CIPC #257: The silent partner

The silent partner was recommended to me by one of my readers – a silent partner, if you like. It is a 1978 movie about a bank teller who outsmarts a bank robber and stashes a bit of the money away instead of handing it over. The robber is not happy about this and doggedly pursues the poor clerk for the missing money. Why he doesn’t just rob another bank, which surely would be far less work, remains unclear. To make it clear for the viewer that our hero the bank teller1 is a man of more than average perspicacity, he is shown at a chess board.

.In fact, he is shown with a Dover reprint, edited by Fred Reinfeld, of James Mason’s at the time of filming already very old Principles of chess. His chessboard is set up in the bay window of his very nice flat. Apparently, bank tellers are better paid than I thought. The scene above plays at the beginning of the movie, before anything has been robbed. Our protagonist has been snubbed on the phone and, in his anger, he does the unthinkable: he brushes the pieces of the board. Immediately, he realises the error of his ways and starts picking up the pieces again, whence the picture above.
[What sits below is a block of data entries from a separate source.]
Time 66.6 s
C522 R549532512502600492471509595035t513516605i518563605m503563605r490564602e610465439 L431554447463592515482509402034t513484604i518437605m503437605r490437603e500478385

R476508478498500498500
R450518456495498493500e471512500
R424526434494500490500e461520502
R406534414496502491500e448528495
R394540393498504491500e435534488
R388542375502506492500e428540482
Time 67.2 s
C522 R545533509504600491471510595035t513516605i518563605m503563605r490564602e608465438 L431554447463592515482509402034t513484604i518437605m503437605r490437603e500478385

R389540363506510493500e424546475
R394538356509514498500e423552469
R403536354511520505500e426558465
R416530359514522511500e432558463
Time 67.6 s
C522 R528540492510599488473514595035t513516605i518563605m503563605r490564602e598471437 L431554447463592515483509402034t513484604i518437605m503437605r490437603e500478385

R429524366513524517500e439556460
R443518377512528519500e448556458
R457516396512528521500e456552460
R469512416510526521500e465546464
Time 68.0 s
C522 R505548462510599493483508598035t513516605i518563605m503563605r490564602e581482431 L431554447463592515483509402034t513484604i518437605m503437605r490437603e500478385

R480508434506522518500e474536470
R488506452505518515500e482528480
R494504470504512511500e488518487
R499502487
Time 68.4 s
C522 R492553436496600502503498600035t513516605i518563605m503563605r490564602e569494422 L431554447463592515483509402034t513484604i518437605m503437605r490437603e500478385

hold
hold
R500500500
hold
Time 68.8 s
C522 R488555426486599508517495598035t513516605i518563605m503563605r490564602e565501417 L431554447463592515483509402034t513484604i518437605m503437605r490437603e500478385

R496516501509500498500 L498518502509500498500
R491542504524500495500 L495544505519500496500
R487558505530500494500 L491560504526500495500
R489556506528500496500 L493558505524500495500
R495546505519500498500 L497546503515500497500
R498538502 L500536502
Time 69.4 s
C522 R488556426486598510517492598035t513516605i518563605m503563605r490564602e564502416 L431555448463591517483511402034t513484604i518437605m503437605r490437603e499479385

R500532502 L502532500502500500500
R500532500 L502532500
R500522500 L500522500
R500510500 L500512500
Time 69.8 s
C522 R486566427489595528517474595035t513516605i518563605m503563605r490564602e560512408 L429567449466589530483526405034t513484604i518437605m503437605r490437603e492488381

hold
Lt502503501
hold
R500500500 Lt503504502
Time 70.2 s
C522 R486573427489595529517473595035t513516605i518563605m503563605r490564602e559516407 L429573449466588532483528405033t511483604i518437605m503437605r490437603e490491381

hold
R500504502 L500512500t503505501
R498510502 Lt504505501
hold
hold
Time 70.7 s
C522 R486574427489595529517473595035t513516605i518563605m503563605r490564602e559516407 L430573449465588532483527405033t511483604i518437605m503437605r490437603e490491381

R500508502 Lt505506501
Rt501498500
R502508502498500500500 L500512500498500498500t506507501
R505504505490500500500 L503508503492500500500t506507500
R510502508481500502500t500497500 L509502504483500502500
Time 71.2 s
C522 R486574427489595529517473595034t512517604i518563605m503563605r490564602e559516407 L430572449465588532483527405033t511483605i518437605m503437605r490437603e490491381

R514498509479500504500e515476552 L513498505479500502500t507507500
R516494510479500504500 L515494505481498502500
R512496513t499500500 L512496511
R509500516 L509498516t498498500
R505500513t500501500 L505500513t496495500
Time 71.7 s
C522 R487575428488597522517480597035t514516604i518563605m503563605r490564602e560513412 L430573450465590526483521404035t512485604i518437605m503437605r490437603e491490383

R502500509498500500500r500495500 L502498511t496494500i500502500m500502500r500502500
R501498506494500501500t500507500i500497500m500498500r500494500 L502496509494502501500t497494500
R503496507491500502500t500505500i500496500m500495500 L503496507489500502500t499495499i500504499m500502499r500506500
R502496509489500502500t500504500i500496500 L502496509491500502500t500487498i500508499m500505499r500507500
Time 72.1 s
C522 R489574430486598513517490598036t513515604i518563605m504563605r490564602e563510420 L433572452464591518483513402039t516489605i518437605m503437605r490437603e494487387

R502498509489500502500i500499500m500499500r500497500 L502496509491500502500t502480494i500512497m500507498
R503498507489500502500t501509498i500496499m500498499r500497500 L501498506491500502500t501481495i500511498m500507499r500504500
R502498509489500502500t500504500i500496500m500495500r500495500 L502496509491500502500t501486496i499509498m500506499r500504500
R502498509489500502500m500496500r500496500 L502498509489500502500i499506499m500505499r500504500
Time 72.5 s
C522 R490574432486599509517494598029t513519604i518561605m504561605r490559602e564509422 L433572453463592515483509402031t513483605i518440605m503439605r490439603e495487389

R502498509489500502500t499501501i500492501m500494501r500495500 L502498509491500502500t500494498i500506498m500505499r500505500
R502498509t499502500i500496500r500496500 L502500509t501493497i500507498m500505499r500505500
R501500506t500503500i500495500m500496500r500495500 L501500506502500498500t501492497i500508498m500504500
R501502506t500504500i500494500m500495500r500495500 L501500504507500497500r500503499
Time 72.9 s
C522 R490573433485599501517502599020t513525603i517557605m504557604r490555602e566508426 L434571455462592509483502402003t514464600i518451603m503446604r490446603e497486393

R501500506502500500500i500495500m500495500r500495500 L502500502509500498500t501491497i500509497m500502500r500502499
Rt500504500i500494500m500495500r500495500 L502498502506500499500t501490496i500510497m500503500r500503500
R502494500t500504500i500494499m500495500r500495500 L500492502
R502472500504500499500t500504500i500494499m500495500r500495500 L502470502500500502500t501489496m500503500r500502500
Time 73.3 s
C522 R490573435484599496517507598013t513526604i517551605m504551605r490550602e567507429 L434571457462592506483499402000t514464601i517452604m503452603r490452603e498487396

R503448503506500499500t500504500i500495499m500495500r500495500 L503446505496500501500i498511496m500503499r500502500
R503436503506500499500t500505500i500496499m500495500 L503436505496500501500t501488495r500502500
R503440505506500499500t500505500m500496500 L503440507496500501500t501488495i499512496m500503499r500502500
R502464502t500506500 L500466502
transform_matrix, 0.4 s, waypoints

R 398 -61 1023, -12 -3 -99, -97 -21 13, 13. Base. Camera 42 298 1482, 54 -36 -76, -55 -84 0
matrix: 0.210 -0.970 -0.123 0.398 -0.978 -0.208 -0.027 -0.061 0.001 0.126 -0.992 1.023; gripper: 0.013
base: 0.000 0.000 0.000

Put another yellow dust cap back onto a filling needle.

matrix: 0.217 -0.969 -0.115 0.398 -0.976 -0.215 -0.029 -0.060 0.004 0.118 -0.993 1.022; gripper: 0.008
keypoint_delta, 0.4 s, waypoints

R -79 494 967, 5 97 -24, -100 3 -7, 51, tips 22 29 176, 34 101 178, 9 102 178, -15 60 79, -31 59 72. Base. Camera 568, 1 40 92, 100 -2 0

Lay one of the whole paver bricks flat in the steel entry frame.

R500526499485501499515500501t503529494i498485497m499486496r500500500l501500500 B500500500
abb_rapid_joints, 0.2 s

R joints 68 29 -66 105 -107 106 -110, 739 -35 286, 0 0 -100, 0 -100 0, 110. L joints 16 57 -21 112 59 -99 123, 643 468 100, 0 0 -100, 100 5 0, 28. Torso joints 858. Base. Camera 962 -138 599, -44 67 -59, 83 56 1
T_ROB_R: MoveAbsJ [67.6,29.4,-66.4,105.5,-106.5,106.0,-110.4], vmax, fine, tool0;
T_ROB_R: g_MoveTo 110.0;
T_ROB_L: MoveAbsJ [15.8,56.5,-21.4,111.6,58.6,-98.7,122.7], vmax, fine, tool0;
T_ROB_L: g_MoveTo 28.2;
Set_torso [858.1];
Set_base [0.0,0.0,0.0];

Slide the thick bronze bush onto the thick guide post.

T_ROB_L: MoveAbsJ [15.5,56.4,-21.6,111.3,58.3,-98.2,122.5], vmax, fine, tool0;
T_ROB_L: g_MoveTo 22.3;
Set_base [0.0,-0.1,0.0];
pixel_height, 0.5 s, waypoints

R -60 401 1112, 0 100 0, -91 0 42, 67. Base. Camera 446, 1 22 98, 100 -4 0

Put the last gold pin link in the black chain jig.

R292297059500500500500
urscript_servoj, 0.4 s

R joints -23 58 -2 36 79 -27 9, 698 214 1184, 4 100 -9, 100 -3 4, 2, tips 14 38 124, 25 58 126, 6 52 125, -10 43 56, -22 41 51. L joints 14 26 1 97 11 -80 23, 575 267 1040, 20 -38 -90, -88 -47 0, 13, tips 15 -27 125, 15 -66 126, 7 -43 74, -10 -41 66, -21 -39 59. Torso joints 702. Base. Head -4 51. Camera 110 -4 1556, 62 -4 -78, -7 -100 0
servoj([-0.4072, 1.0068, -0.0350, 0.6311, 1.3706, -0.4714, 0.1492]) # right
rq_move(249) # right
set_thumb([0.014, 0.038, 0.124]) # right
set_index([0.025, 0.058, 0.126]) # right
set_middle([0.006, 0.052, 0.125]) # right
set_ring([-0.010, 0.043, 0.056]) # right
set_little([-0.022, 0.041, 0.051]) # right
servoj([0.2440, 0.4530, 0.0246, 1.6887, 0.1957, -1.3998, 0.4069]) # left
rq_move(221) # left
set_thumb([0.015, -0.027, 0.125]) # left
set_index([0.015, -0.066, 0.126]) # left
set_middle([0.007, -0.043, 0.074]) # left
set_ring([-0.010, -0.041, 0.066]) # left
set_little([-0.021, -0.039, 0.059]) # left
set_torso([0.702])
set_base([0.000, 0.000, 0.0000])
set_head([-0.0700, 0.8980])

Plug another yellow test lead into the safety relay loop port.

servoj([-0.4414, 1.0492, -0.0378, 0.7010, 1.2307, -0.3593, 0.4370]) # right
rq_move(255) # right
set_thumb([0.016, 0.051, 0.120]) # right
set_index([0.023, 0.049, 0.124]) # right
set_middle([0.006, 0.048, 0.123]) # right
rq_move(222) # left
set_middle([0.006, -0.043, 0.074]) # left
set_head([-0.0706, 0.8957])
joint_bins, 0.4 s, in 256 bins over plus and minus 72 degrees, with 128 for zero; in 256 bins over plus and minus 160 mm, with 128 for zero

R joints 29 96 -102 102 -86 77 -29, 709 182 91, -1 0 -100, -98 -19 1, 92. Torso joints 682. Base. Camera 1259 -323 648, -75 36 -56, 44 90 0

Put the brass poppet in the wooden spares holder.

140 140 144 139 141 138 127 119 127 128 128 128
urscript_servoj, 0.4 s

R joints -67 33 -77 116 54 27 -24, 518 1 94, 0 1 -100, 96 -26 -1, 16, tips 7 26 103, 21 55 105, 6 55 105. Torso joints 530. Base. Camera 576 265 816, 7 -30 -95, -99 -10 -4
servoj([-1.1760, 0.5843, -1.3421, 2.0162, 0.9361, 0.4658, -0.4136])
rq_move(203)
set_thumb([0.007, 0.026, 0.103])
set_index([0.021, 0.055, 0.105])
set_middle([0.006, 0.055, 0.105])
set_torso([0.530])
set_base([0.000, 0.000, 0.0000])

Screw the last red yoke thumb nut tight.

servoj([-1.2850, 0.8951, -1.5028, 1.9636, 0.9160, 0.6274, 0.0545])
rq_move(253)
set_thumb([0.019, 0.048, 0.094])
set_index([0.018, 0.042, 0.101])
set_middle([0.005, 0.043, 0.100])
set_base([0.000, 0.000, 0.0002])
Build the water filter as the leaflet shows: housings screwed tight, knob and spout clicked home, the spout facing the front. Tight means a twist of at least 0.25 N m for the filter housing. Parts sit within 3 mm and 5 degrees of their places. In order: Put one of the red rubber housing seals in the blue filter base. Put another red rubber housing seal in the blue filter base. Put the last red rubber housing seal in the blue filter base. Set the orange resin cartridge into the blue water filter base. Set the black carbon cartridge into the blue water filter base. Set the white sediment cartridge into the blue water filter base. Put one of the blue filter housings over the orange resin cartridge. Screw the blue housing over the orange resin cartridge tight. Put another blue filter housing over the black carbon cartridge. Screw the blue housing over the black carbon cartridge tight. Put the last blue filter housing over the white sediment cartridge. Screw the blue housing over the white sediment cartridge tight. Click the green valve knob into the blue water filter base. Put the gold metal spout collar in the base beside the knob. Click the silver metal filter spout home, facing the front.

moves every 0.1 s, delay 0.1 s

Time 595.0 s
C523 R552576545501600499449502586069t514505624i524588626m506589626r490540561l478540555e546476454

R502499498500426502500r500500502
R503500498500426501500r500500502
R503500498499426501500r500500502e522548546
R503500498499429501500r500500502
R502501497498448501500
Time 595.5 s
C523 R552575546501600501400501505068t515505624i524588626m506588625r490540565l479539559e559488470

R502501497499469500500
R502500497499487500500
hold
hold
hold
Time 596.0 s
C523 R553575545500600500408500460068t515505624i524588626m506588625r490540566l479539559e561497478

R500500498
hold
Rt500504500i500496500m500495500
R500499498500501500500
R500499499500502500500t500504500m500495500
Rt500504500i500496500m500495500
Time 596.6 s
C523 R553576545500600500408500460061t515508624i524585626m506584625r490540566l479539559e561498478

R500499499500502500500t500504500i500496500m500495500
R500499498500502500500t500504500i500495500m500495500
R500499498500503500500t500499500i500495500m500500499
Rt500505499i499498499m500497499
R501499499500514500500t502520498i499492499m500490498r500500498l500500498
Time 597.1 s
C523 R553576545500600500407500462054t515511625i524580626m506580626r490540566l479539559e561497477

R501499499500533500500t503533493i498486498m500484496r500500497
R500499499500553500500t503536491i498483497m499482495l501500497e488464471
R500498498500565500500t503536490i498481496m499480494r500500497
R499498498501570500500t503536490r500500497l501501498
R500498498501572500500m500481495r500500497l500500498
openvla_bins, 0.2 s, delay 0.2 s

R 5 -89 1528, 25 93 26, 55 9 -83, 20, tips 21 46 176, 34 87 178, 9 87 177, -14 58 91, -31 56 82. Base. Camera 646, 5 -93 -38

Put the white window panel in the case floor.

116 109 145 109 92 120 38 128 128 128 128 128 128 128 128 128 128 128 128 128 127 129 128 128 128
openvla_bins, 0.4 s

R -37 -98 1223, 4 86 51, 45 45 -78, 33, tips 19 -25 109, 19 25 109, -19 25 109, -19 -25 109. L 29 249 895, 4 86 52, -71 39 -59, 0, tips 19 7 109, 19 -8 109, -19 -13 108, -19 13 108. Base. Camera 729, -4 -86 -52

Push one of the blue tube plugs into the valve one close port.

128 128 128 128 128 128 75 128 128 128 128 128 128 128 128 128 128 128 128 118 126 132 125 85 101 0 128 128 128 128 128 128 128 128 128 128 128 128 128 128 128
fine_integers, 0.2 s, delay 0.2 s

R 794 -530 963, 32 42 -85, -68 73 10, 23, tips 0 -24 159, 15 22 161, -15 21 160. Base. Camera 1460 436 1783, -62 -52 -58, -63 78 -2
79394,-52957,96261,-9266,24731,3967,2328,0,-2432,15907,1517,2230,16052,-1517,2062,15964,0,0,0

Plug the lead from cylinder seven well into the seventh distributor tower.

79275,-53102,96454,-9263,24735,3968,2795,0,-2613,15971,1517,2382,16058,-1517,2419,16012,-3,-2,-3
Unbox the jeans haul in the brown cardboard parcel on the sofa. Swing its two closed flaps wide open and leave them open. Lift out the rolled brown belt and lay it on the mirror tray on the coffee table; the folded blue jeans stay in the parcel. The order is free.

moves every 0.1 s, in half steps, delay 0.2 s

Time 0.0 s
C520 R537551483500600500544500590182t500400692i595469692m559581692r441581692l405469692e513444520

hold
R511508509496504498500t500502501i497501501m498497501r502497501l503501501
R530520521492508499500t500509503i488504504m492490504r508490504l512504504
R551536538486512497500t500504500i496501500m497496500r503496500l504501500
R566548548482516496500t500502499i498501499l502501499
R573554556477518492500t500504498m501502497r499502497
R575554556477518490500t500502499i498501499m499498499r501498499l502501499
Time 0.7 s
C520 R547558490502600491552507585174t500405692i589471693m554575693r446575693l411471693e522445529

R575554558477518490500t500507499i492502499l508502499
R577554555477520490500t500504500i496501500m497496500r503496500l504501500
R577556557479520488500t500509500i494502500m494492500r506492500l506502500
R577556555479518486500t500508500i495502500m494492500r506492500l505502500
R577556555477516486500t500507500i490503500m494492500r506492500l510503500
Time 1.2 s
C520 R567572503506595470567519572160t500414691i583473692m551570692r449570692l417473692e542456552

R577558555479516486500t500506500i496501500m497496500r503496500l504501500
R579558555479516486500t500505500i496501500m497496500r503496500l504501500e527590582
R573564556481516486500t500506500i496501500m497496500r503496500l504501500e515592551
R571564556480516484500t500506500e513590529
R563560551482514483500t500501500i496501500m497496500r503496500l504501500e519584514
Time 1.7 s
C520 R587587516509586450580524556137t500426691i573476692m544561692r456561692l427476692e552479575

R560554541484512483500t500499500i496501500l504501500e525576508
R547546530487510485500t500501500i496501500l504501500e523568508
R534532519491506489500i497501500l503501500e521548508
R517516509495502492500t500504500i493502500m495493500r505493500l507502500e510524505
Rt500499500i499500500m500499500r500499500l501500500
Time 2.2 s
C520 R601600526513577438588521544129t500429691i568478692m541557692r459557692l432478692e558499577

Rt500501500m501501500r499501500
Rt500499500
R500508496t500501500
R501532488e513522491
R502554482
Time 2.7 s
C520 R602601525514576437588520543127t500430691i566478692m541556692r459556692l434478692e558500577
Right before that, however, the pieces were standing on the board. The director has been nice enough to provide a very nice sweeping shot over the board, so we even know where they were standing:2

As you can see, this is the sort of cursed knowledge that got Adam and Eve expelled from paradise and that no one believed from Kassandra. This also explains our protagonist’s otherwise incomprehensible outburst of anger. While he was on the phone he was distracted, but then he suddenly sees what has happened on the board. He realises someone must have broken in into his flat, just to pose the poor pieces in this deplorable arrangement.

Because even though I’ve never read the Mason book I’m still pretty sure it doesn’t include this position.

Realism: 0/5 There’s a black pawn on b8. Even if it wasn’t there, it’s hard to come up with a plausible last move, let alone a whole plausible history of the game. How on Earth did the black rook end up on g1? Did a black pawn take a piece on g1? If so, why didn’t he take the rook on e1? And what is up with the black king on h6 and queen on h8? It would be so much more believable if their positions were swapped. Well, actually, not as long as there’s a black pawn on b8.

Probable winner: White. A rook, two bishops, and an extra pawn should suffice.